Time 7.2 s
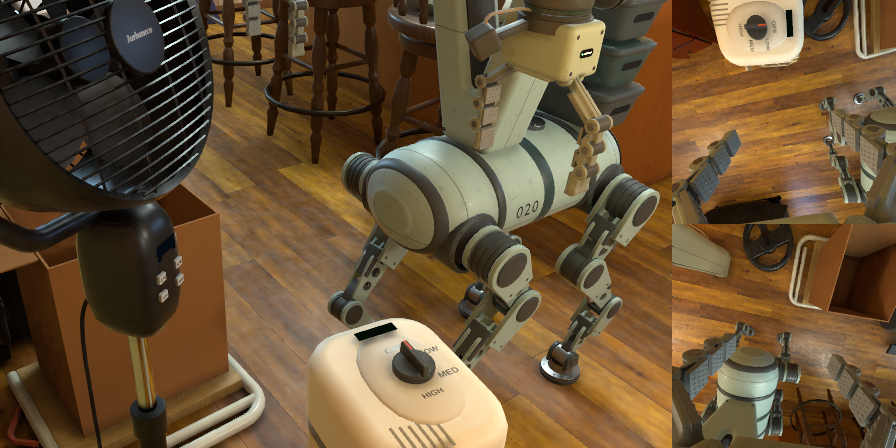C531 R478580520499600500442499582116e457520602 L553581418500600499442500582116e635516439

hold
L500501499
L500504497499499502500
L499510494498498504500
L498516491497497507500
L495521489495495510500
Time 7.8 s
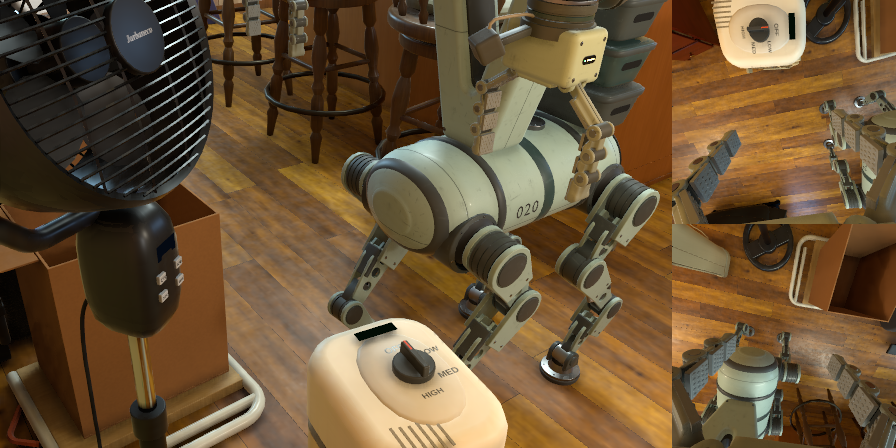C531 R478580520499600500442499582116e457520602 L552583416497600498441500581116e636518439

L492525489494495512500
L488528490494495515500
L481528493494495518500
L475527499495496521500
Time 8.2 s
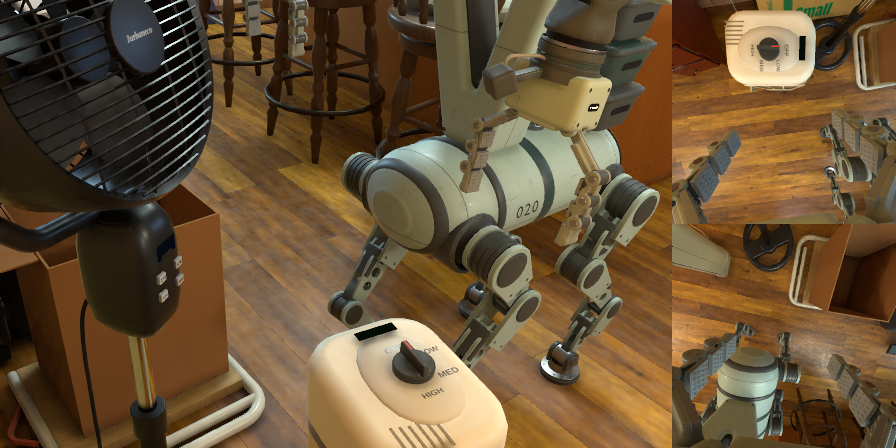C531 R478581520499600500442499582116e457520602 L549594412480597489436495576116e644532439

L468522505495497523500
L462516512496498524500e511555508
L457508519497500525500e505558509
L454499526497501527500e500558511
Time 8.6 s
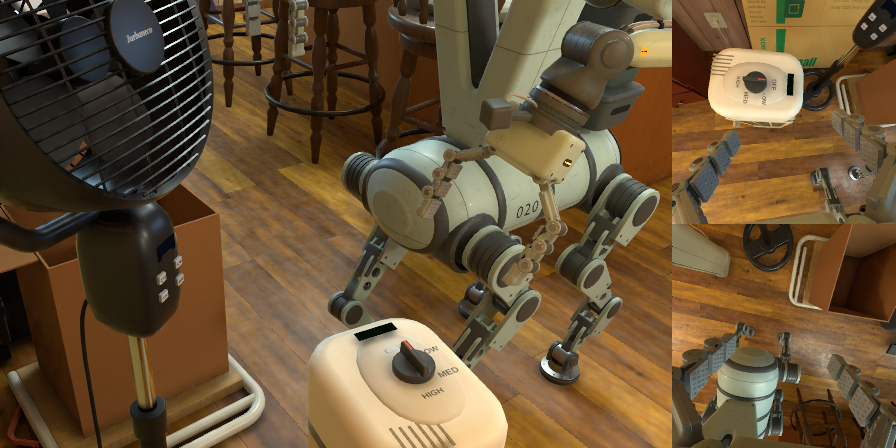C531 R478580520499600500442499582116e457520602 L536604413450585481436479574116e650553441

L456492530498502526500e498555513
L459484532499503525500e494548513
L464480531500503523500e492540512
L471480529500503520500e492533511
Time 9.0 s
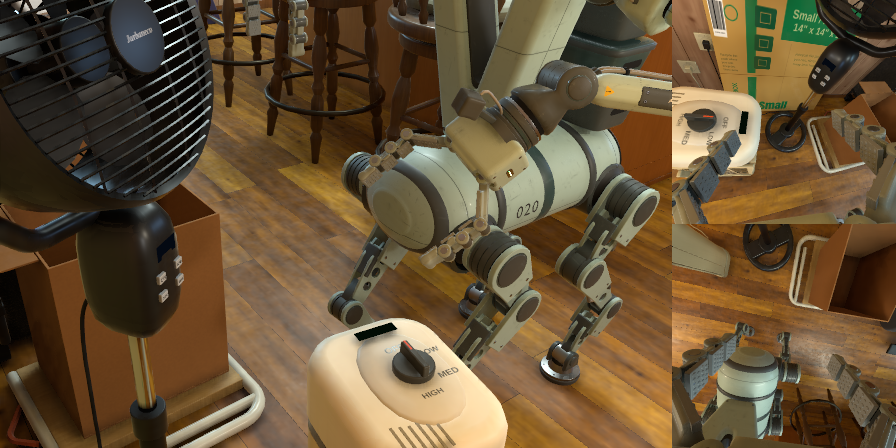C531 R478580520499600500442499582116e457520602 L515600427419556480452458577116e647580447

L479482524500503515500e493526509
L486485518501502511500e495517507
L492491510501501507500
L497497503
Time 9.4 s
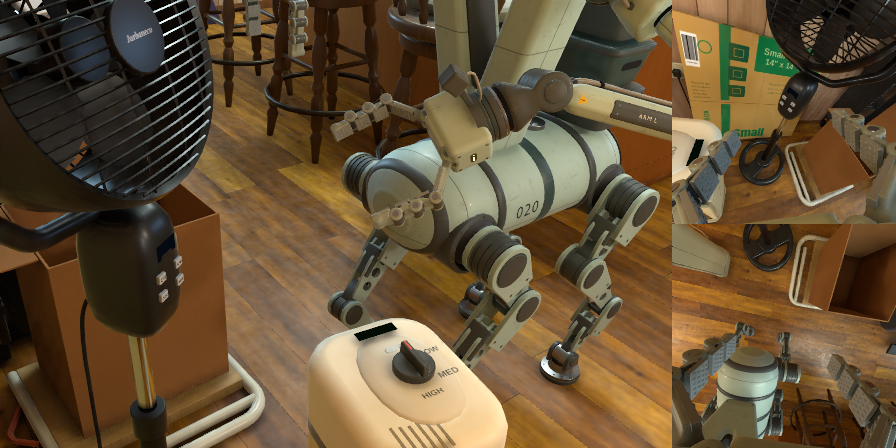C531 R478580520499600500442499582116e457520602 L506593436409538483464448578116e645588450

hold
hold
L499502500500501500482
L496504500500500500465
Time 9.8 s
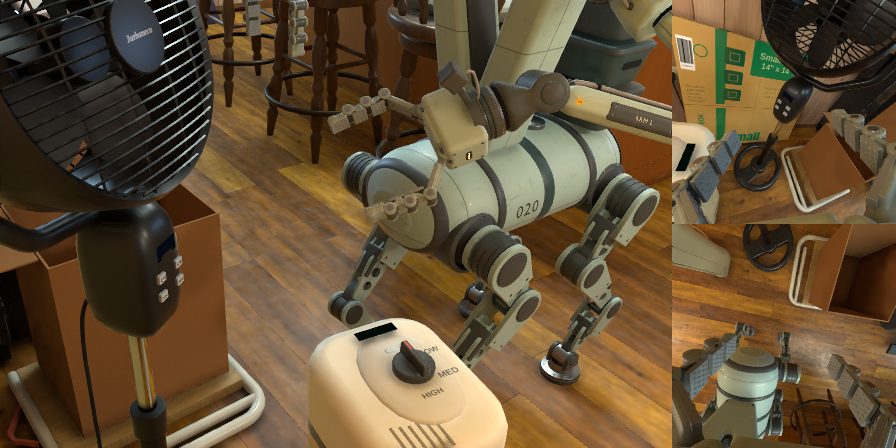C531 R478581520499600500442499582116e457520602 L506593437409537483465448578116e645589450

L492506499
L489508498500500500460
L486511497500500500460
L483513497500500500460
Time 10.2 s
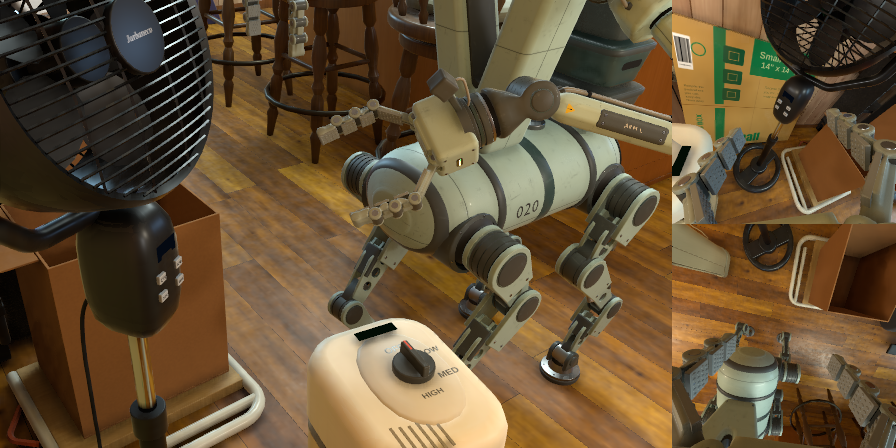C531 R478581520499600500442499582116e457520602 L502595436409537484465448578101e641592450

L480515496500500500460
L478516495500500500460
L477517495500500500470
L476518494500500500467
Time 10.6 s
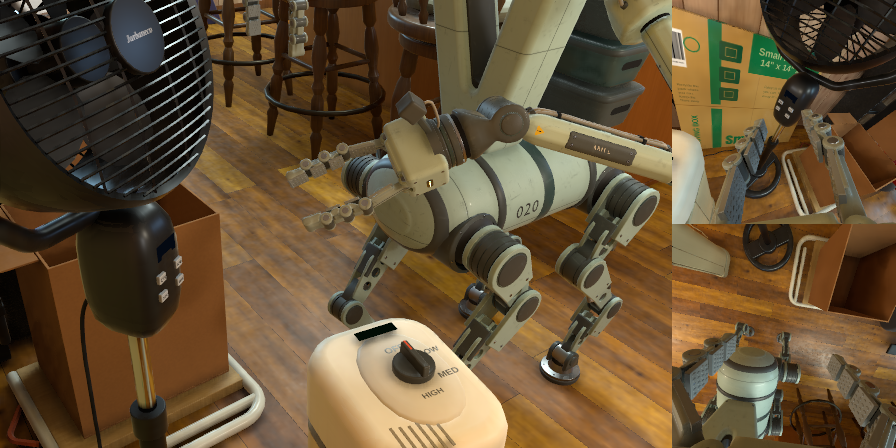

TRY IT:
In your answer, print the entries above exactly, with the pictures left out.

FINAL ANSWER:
Time 7.2 s
C531 R478580520499600500442499582116e457520602 L553581418500600499442500582116e635516439

hold
L500501499
L500504497499499502500
L499510494498498504500
L498516491497497507500
L495521489495495510500
Time 7.8 s
C531 R478580520499600500442499582116e457520602 L552583416497600498441500581116e636518439

L492525489494495512500
L488528490494495515500
L481528493494495518500
L475527499495496521500
Time 8.2 s
C531 R478581520499600500442499582116e457520602 L549594412480597489436495576116e644532439

L468522505495497523500
L462516512496498524500e511555508
L457508519497500525500e505558509
L454499526497501527500e500558511
Time 8.6 s
C531 R478580520499600500442499582116e457520602 L536604413450585481436479574116e650553441

L456492530498502526500e498555513
L459484532499503525500e494548513
L464480531500503523500e492540512
L471480529500503520500e492533511
Time 9.0 s
C531 R478580520499600500442499582116e457520602 L515600427419556480452458577116e647580447

L479482524500503515500e493526509
L486485518501502511500e495517507
L492491510501501507500
L497497503
Time 9.4 s
C531 R478580520499600500442499582116e457520602 L506593436409538483464448578116e645588450

hold
hold
L499502500500501500482
L496504500500500500465
Time 9.8 s
C531 R478581520499600500442499582116e457520602 L506593437409537483465448578116e645589450

L492506499
L489508498500500500460
L486511497500500500460
L483513497500500500460
Time 10.2 s
C531 R478581520499600500442499582116e457520602 L502595436409537484465448578101e641592450

L480515496500500500460
L478516495500500500460
L477517495500500500470
L476518494500500500467
Time 10.6 s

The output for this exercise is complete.